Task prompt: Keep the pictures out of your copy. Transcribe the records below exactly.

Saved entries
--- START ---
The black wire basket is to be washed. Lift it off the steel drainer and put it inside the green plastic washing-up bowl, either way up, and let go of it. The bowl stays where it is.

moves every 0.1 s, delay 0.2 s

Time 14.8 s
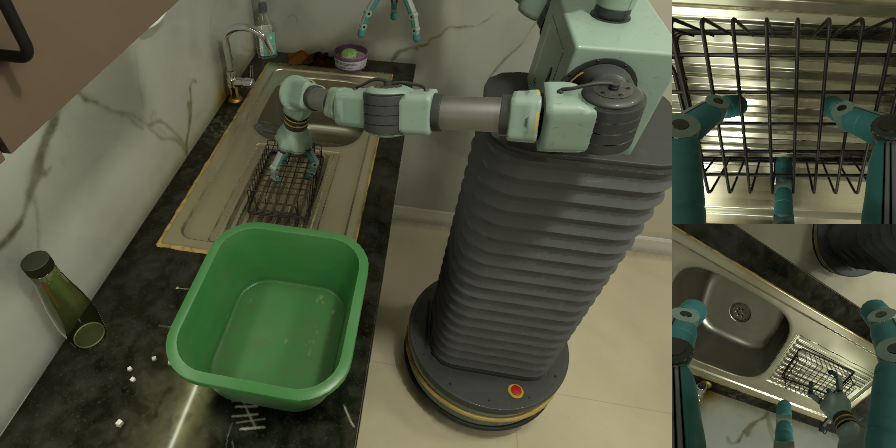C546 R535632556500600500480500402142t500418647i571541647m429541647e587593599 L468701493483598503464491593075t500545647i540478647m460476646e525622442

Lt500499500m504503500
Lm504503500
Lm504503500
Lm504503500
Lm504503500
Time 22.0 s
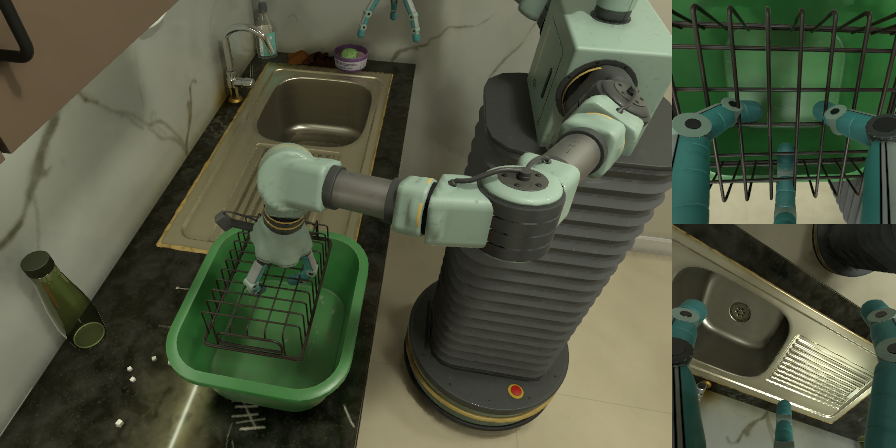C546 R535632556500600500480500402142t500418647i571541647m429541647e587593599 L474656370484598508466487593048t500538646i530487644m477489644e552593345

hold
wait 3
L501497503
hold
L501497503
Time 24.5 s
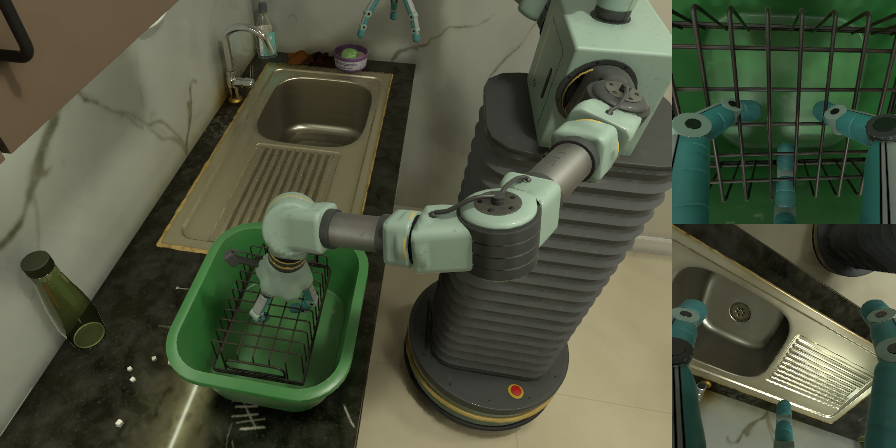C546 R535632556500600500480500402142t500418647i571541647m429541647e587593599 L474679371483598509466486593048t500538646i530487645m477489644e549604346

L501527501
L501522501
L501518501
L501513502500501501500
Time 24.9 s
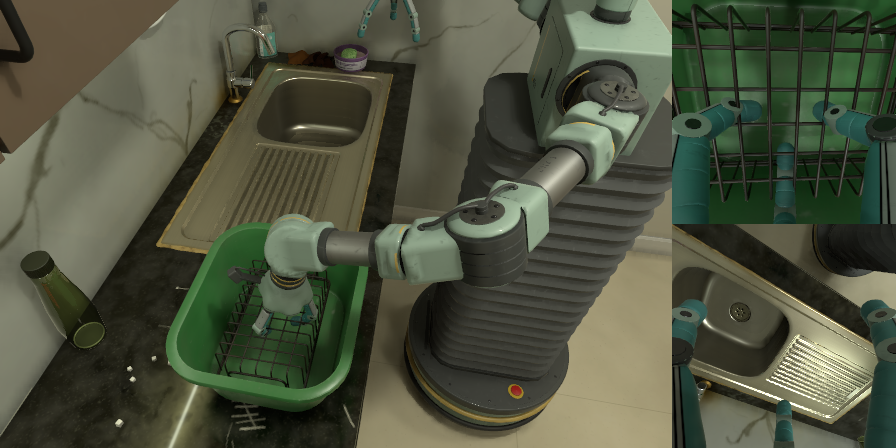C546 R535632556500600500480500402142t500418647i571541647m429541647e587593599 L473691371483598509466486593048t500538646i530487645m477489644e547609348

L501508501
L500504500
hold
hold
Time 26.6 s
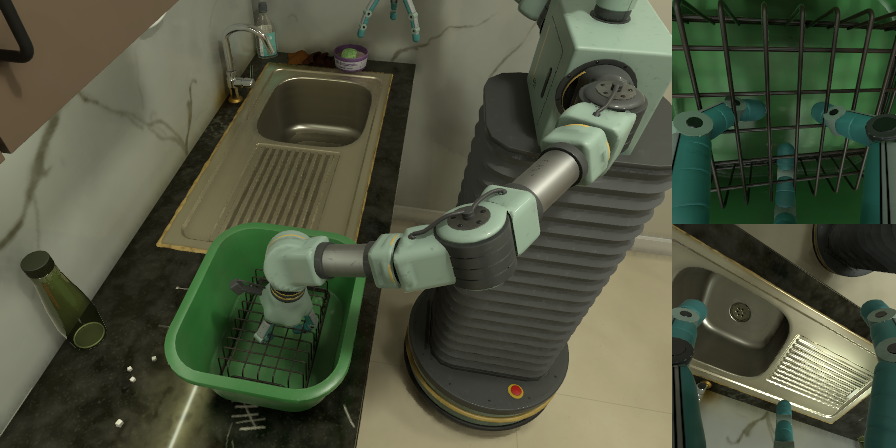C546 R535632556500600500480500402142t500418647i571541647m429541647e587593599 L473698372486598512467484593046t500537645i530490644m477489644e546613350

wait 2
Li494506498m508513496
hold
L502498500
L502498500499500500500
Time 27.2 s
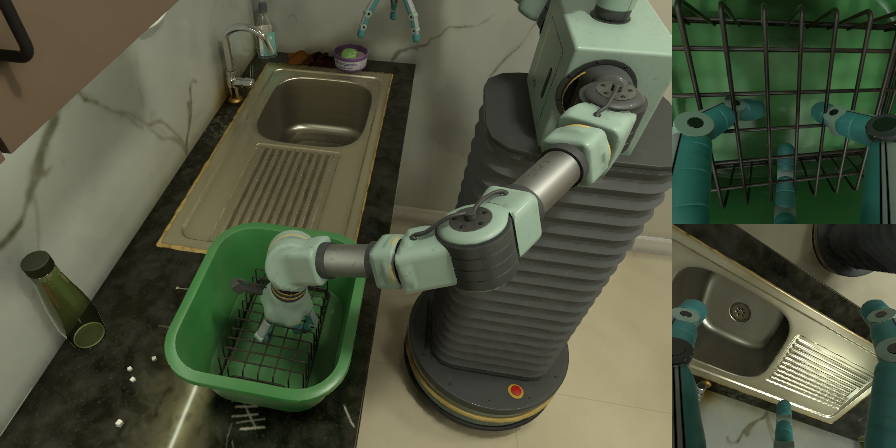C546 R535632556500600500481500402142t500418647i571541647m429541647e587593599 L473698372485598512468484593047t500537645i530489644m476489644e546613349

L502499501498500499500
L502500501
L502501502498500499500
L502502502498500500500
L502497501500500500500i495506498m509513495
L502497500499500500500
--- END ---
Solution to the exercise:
The black wire basket is to be washed. Lift it off the steel drainer and put it inside the green plastic washing-up bowl, either way up, and let go of it. The bowl stays where it is.

moves every 0.1 s, delay 0.2 s

Time 14.8 s
C546 R535632556500600500480500402142t500418647i571541647m429541647e587593599 L468701493483598503464491593075t500545647i540478647m460476646e525622442

Lt500499500m504503500
Lm504503500
Lm504503500
Lm504503500
Lm504503500
Time 22.0 s
C546 R535632556500600500480500402142t500418647i571541647m429541647e587593599 L474656370484598508466487593048t500538646i530487644m477489644e552593345

hold
wait 3
L501497503
hold
L501497503
Time 24.5 s
C546 R535632556500600500480500402142t500418647i571541647m429541647e587593599 L474679371483598509466486593048t500538646i530487645m477489644e549604346

L501527501
L501522501
L501518501
L501513502500501501500
Time 24.9 s
C546 R535632556500600500480500402142t500418647i571541647m429541647e587593599 L473691371483598509466486593048t500538646i530487645m477489644e547609348

L501508501
L500504500
hold
hold
Time 26.6 s
C546 R535632556500600500480500402142t500418647i571541647m429541647e587593599 L473698372486598512467484593046t500537645i530490644m477489644e546613350

wait 2
Li494506498m508513496
hold
L502498500
L502498500499500500500
Time 27.2 s
C546 R535632556500600500481500402142t500418647i571541647m429541647e587593599 L473698372485598512468484593047t500537645i530489644m476489644e546613349

L502499501498500499500
L502500501
L502501502498500499500
L502502502498500500500
L502497501500500500500i495506498m509513495
L502497500499500500500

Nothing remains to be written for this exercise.